Did you find that the winter holidays, limited daylight, and cold weather wreaked havoc on your running schedule this winter? Don't beat yourself up -- many runners, especially those in cold climates, cut back on running during the winter months. Here are some tips to keep in mind as you head outside to take advantage of the nicer weather and ease back into running:
Make slow increases. If you haven't run consistently all winter, start your spring training with short, easy runs -- no more than 3 or 4 miles at a time. Don't run two days in a row. One of the easiest ways to get injured is to increase your mileage too soon, before you've established a good running base. Don't bump up your mileage by more than 10 percent per week. If you have the desire and time to train more, do low-impact cross-training, such as the bike or elliptical, to build your fitness.
Watch your intensity.

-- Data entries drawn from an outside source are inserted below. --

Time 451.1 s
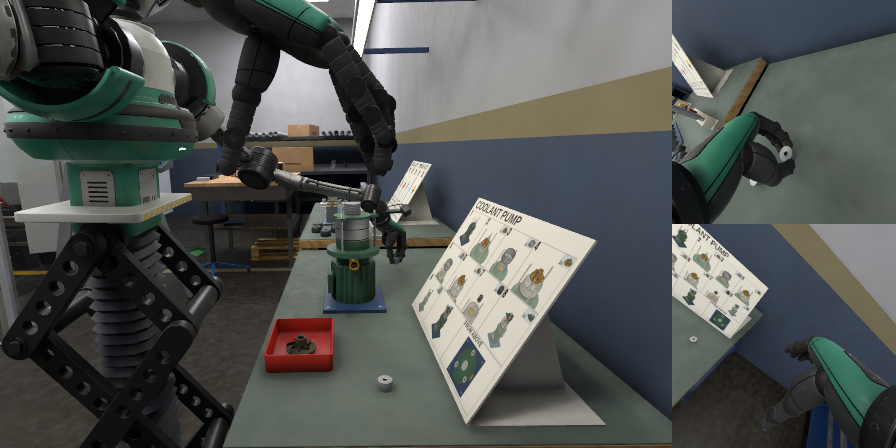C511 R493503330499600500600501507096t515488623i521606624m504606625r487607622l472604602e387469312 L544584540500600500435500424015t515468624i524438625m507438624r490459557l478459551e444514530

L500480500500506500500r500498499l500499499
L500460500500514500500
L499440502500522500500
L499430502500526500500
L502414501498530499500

Be patient with your running -- it could take as long as 4-6 weeks to re-build your running base. Don't introduce hill running or speed training until you have a solid base. And make sure you give yourself enough recovery time in between hard workouts.
Look ahead, don't look back. If you took some time off from running, you may be frustrated thinking about your previous fitness level. Don't put pressure on yourself to get back into shape quickly. You'll have plenty of time to train and improve your fitness for summer and fall races. Just enjoy running as you work on building up your fitness level gradually and safely.